The renderer tracks the current rendering state including:

struct State {
    const RenderPass* render_pass;
    Viewport viewports[VIEWPORT_COUNT];
    Scissor scissors[VIEWPORT_COUNT];
    const Pipeline* pipeline;
    BufferView index_buffer;
    std::array<BufferView, VERTEX_ARRAY_COUNT> vertex_buffers;
    std::array<std::array<BufferView, CONST_BUFFER_BINDING_COUNT>,
               usize(ShaderType::Count)> uniform_buffers;
    std::array<std::array<CombinedTextureSampler, TEXTURE_BINDING_COUNT>,
               usize(ShaderType::Count)> textures;
};

Pipeline Caches

Multiple caches optimize pipeline state creation:

DepthStencilStateCache* depth_stencil_state_cache;
BlitPipelineCache* blit_pipeline_cache;
ClearColorPipelineCache* clear_color_pipeline_cache;
ClearDepthPipelineCache* clear_depth_pipeline_cache;

Shader Compilation

Hydra supports two shader backends for compiling Nintendo Switch shaders to Metal:

MSL Backend

Translates shaders to Metal Shading Language source code

AIR Backend

Uses Apple Intermediate Representation for optimized performance

Metal Shading Language (MSL)

The MSL backend converts Nintendo Switch GPU shaders to Metal Shading Language source code, which is then compiled at runtime.

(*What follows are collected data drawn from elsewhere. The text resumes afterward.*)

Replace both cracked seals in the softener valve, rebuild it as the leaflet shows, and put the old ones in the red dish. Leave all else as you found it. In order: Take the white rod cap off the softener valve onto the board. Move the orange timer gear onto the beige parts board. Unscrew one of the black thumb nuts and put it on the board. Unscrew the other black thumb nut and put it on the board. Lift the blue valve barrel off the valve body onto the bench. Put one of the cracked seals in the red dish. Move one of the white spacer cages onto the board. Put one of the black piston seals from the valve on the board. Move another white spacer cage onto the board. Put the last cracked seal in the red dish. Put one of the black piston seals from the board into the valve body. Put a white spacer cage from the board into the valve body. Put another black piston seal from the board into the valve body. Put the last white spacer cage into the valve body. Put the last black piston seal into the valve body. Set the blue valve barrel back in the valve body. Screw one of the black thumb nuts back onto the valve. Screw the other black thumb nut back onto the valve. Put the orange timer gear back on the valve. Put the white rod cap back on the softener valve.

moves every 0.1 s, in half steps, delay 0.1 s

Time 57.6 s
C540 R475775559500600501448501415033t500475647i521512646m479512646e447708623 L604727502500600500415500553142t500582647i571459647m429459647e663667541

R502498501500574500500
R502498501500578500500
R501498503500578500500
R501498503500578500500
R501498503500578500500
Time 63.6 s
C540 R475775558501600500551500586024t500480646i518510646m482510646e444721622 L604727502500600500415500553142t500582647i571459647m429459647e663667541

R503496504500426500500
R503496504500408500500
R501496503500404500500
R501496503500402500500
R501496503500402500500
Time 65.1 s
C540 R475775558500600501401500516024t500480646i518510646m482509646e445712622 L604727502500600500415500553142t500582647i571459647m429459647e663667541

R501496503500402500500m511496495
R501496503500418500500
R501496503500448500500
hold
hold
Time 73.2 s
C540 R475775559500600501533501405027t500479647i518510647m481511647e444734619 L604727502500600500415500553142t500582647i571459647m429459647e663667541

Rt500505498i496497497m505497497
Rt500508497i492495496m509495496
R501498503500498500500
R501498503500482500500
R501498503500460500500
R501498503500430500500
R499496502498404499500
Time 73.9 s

Shader::Shader(const ShaderDescriptor& descriptor) : ShaderBase(descriptor) {
    // Compile options
    MTL::CompileOptions* options = MTL::CompileOptions::alloc()->init();
    if (true) // Configurable
        options->setPreserveInvariance(true);
    
    // MSL compilation
    switch (descriptor.backend) {
    case ShaderBackend::Msl: {
        // Convert shader code to string
        std::string source;
        source.assign(descriptor.code.begin(), descriptor.code.end());
        
        // Compile MSL source to Metal library
        NS::Error* error;
        library = METAL_RENDERER_INSTANCE.GetDevice()->newLibrary(
            ToNSString(source), options, &error);
        if (error) {
            LOG_ERROR(MetalRenderer, "Failed to create Metal library: {}",
                      error->localizedDescription()->utf8String());
            return;
        }
        break;
    }
    }
    
    // Extract main function
    function = library->newFunction(ToNSString("main_"));
    library->release();
}

MSL Features

Runtime Compilation

MSL shaders are compiled at runtime, allowing for:

Dynamic shader modifications
Easier debugging with readable source code
Shader hot-reloading during development

Invariance Preservation

The compiler preserves invariance to ensure consistent results:

options->setPreserveInvariance(true);

This is critical for maintaining visual accuracy across different GPUs.

Fast Math (Optional)

Fast math optimizations can be enabled for performance:

options->setFastMathEnabled(true); // Configurable

Apple Intermediate Representation (AIR)

The AIR backend uses Apple’s intermediate representation format for potentially better performance.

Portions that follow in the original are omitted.